Возможно, Размыслов пошел на это, чувствуя, что скоро умрет.

«У меня глаза наливались кровью, когда я смотрел на этих фашистов. Я перегрыз бы горло за любимого друга».

Так у моего дедушки единственным другом остался Копылов, да и тот лежал в санчасти.

Мой дедушка работал в шахте лагеря около месяца. С каждым днем он чувствовал все большую слабость. Уже в начале лета дедушка с шахты выходил, опираясь на плечи товарища.

«Он отпустил меня, но, даже приложив все усилия, я прошел всего несколько шагов и упал без сознания. Охрана подумала, что я притворился, и избила шлангами. Меня на носилках принесли в санчасть».

Там мой дедушка встретился с Копыловым. Именно там возникла идея побега.

«Копылов лежал в санчасти уже больше месяца. Хотя рука его еще не зажила, но его хотели выписать. Я же, пролежав там всего три дня, выписался вместе с Копыловым».

Калек и очень слабых водили поправлять воздушные люки шахты. Охрана была слабой: два охранника и мастер-эстонец. Этим мой дедушка с Копыловым решили воспользоваться. Осталось только выбрать время и день. Побег вышел спонтанным.

«Первый день охранники смотрели строго. На второй день во время перерыва пошел дождь, и охрана села под елку обедать. Нас посадили напротив, под другими одиноко стоящими елками. От охраны (которая якобы наблюдала за нами) нас отделяло несколько десятков метров».

В этот момент мой дедушка и решился на побег.

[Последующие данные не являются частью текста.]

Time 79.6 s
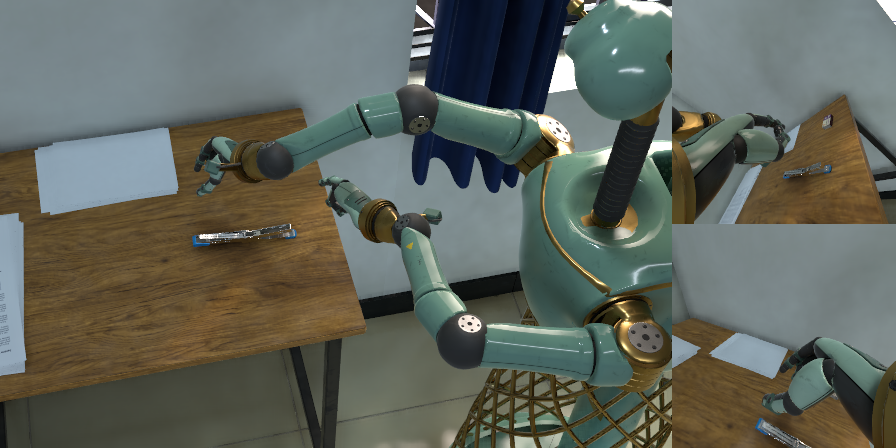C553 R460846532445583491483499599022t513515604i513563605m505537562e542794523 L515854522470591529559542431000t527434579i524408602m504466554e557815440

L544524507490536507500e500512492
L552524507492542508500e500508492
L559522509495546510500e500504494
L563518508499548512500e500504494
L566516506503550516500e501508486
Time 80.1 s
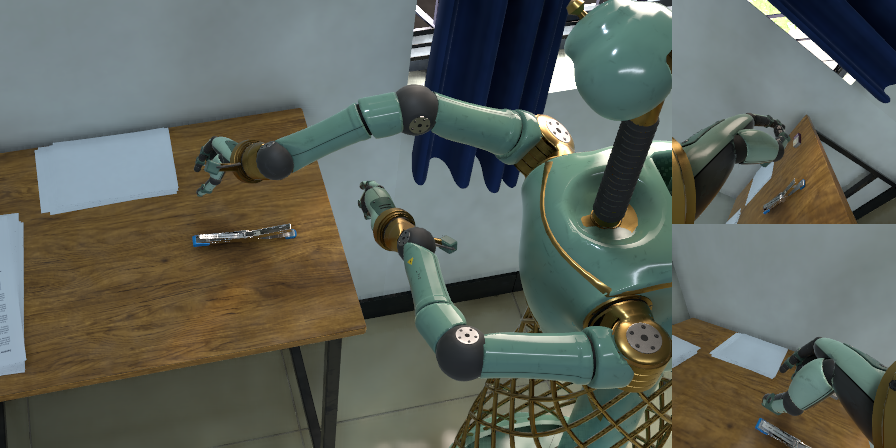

«Казалось, убежать было нельзя. Я лег и начал ползти по совсем небольшой лощинке, смотря в сторону охранников. Махнув рукой Копылову, я пополз дальше к лесу. Копылов предупредил товарищей, чтоб они молчали и не смотрели в нашу сторону, и пополз за мной. По кустам мы двигались на четвереньках, а когда добрались до высокого соснового леса, то пошли стоя, сколько было силы. Бежать не могли, но старались шагать широко и часто».

Когда беглецы прошли более километра, то услышали стрельбу сзади. Они продолжали двигаться в глубь леса и обманули преследователей.

«Стрельба стихла. Мы были одни в лесу и почувствовали себя на свободе. Едва ли охрана лагеря могла найти наши следы. Но врагов было много: почти каждый эстонец был для нас опасен. Любой шорох вызывал тревогу. Мы шли и шли все дальше. Свобода, надежда, ненависть — вот что давало нам силу и энергию».

Вторая половина 1942. Побег

Это был первый настоящий побег моего дедушки. Бежали они с Копыловым не по плану, а от безысходности — еще немного и они, если бы не умерли, то были бы отправлены в лагерь Тапа. Там гарантированная смерь, а не зловещая неизвестность. Двигались беглецы по ночам, а днем спали, попеременно сменяя друг друга. Тот, кто не спал, долбил ножиком, который сохранился у моего дедушки с лагеря (впоследствии мы его так и не нашли), трубку для курения. Шли на восток, по звездам определяя направление. Главной задачей беглецов было: достать оружие и продукты.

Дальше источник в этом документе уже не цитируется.